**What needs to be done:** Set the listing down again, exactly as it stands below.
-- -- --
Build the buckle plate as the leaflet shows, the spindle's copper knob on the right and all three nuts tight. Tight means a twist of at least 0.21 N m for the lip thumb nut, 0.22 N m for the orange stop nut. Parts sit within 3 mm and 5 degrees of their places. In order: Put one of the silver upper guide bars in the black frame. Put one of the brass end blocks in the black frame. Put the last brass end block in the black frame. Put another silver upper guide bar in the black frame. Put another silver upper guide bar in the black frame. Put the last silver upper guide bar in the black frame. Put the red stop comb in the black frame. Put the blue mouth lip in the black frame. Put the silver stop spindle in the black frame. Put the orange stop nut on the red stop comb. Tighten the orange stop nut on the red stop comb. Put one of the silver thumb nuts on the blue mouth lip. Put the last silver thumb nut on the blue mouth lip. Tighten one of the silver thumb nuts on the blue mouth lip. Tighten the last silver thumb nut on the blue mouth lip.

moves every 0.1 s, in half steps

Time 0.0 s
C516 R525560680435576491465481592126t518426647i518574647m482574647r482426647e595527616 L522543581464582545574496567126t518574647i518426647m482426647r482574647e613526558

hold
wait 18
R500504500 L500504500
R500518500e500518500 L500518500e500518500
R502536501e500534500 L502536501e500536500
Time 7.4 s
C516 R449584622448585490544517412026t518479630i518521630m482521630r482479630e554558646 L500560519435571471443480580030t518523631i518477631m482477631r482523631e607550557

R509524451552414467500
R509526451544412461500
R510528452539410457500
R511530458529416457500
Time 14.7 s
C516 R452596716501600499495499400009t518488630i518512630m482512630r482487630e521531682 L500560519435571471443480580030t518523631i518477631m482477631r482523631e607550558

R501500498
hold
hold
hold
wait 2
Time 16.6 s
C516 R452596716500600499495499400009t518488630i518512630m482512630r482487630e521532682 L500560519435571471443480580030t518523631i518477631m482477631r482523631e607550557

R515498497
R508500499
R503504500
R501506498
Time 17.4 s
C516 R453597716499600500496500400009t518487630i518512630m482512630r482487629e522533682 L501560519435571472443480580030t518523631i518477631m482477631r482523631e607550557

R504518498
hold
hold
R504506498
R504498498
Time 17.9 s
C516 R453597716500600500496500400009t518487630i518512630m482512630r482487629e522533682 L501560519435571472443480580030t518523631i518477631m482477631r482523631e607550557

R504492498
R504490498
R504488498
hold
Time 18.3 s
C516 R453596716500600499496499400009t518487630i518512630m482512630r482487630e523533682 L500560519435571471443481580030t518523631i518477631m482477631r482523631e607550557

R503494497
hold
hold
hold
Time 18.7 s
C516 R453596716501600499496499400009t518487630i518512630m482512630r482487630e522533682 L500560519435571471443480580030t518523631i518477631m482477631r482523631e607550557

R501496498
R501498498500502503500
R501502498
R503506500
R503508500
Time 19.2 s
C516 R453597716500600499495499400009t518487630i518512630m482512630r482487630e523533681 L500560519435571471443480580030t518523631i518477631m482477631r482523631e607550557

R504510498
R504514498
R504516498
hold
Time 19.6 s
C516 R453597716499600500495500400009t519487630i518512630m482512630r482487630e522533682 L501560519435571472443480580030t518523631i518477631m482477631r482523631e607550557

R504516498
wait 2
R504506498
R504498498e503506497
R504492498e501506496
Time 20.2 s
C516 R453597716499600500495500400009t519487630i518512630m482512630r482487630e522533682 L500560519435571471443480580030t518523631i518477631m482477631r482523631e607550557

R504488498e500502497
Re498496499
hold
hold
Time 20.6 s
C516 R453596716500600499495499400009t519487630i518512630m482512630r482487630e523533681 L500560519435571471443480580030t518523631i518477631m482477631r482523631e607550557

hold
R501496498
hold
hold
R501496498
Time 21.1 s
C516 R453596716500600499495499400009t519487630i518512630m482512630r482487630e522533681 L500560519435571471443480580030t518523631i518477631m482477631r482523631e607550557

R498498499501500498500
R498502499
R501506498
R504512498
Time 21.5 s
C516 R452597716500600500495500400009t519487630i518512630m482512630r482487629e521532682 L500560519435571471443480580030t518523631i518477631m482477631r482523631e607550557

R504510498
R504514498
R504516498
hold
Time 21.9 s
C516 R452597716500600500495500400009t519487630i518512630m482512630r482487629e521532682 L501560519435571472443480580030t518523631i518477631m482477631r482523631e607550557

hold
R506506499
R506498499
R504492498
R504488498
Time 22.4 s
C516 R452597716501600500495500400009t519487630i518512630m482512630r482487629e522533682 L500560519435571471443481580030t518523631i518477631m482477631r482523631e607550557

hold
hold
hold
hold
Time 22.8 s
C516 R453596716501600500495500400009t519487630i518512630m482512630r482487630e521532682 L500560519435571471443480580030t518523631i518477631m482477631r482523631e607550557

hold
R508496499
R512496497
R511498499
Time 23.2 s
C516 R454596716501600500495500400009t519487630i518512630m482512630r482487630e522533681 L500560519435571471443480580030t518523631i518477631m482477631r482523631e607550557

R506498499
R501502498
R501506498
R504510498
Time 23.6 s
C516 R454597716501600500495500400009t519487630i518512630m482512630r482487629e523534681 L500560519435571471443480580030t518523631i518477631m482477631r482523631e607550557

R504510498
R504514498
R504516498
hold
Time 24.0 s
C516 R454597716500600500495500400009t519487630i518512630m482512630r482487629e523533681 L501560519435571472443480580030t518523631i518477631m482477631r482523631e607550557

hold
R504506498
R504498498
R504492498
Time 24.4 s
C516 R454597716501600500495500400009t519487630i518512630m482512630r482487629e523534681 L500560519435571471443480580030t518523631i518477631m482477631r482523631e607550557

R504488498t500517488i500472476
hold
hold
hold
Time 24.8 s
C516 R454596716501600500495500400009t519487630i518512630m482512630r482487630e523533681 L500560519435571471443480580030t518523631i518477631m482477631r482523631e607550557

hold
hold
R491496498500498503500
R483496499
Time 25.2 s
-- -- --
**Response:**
Build the buckle plate as the leaflet shows, the spindle's copper knob on the right and all three nuts tight. Tight means a twist of at least 0.21 N m for the lip thumb nut, 0.22 N m for the orange stop nut. Parts sit within 3 mm and 5 degrees of their places. In order: Put one of the silver upper guide bars in the black frame. Put one of the brass end blocks in the black frame. Put the last brass end block in the black frame. Put another silver upper guide bar in the black frame. Put another silver upper guide bar in the black frame. Put the last silver upper guide bar in the black frame. Put the red stop comb in the black frame. Put the blue mouth lip in the black frame. Put the silver stop spindle in the black frame. Put the orange stop nut on the red stop comb. Tighten the orange stop nut on the red stop comb. Put one of the silver thumb nuts on the blue mouth lip. Put the last silver thumb nut on the blue mouth lip. Tighten one of the silver thumb nuts on the blue mouth lip. Tighten the last silver thumb nut on the blue mouth lip.

moves every 0.1 s, in half steps

Time 0.0 s
C516 R525560680435576491465481592126t518426647i518574647m482574647r482426647e595527616 L522543581464582545574496567126t518574647i518426647m482426647r482574647e613526558

hold
wait 18
R500504500 L500504500
R500518500e500518500 L500518500e500518500
R502536501e500534500 L502536501e500536500
Time 7.4 s
C516 R449584622448585490544517412026t518479630i518521630m482521630r482479630e554558646 L500560519435571471443480580030t518523631i518477631m482477631r482523631e607550557

R509524451552414467500
R509526451544412461500
R510528452539410457500
R511530458529416457500
Time 14.7 s
C516 R452596716501600499495499400009t518488630i518512630m482512630r482487630e521531682 L500560519435571471443480580030t518523631i518477631m482477631r482523631e607550558

R501500498
hold
hold
hold
wait 2
Time 16.6 s
C516 R452596716500600499495499400009t518488630i518512630m482512630r482487630e521532682 L500560519435571471443480580030t518523631i518477631m482477631r482523631e607550557

R515498497
R508500499
R503504500
R501506498
Time 17.4 s
C516 R453597716499600500496500400009t518487630i518512630m482512630r482487629e522533682 L501560519435571472443480580030t518523631i518477631m482477631r482523631e607550557

R504518498
hold
hold
R504506498
R504498498
Time 17.9 s
C516 R453597716500600500496500400009t518487630i518512630m482512630r482487629e522533682 L501560519435571472443480580030t518523631i518477631m482477631r482523631e607550557

R504492498
R504490498
R504488498
hold
Time 18.3 s
C516 R453596716500600499496499400009t518487630i518512630m482512630r482487630e523533682 L500560519435571471443481580030t518523631i518477631m482477631r482523631e607550557

R503494497
hold
hold
hold
Time 18.7 s
C516 R453596716501600499496499400009t518487630i518512630m482512630r482487630e522533682 L500560519435571471443480580030t518523631i518477631m482477631r482523631e607550557

R501496498
R501498498500502503500
R501502498
R503506500
R503508500
Time 19.2 s
C516 R453597716500600499495499400009t518487630i518512630m482512630r482487630e523533681 L500560519435571471443480580030t518523631i518477631m482477631r482523631e607550557

R504510498
R504514498
R504516498
hold
Time 19.6 s
C516 R453597716499600500495500400009t519487630i518512630m482512630r482487630e522533682 L501560519435571472443480580030t518523631i518477631m482477631r482523631e607550557

R504516498
wait 2
R504506498
R504498498e503506497
R504492498e501506496
Time 20.2 s
C516 R453597716499600500495500400009t519487630i518512630m482512630r482487630e522533682 L500560519435571471443480580030t518523631i518477631m482477631r482523631e607550557

R504488498e500502497
Re498496499
hold
hold
Time 20.6 s
C516 R453596716500600499495499400009t519487630i518512630m482512630r482487630e523533681 L500560519435571471443480580030t518523631i518477631m482477631r482523631e607550557

hold
R501496498
hold
hold
R501496498
Time 21.1 s
C516 R453596716500600499495499400009t519487630i518512630m482512630r482487630e522533681 L500560519435571471443480580030t518523631i518477631m482477631r482523631e607550557

R498498499501500498500
R498502499
R501506498
R504512498
Time 21.5 s
C516 R452597716500600500495500400009t519487630i518512630m482512630r482487629e521532682 L500560519435571471443480580030t518523631i518477631m482477631r482523631e607550557

R504510498
R504514498
R504516498
hold
Time 21.9 s
C516 R452597716500600500495500400009t519487630i518512630m482512630r482487629e521532682 L501560519435571472443480580030t518523631i518477631m482477631r482523631e607550557

hold
R506506499
R506498499
R504492498
R504488498
Time 22.4 s
C516 R452597716501600500495500400009t519487630i518512630m482512630r482487629e522533682 L500560519435571471443481580030t518523631i518477631m482477631r482523631e607550557

hold
hold
hold
hold
Time 22.8 s
C516 R453596716501600500495500400009t519487630i518512630m482512630r482487630e521532682 L500560519435571471443480580030t518523631i518477631m482477631r482523631e607550557

hold
R508496499
R512496497
R511498499
Time 23.2 s
C516 R454596716501600500495500400009t519487630i518512630m482512630r482487630e522533681 L500560519435571471443480580030t518523631i518477631m482477631r482523631e607550557

R506498499
R501502498
R501506498
R504510498
Time 23.6 s
C516 R454597716501600500495500400009t519487630i518512630m482512630r482487629e523534681 L500560519435571471443480580030t518523631i518477631m482477631r482523631e607550557

R504510498
R504514498
R504516498
hold
Time 24.0 s
C516 R454597716500600500495500400009t519487630i518512630m482512630r482487629e523533681 L501560519435571472443480580030t518523631i518477631m482477631r482523631e607550557

hold
R504506498
R504498498
R504492498
Time 24.4 s
C516 R454597716501600500495500400009t519487630i518512630m482512630r482487629e523534681 L500560519435571471443480580030t518523631i518477631m482477631r482523631e607550557

R504488498t500517488i500472476
hold
hold
hold
Time 24.8 s
C516 R454596716501600500495500400009t519487630i518512630m482512630r482487630e523533681 L500560519435571471443480580030t518523631i518477631m482477631r482523631e607550557

hold
hold
R491496498500498503500
R483496499
Time 25.2 s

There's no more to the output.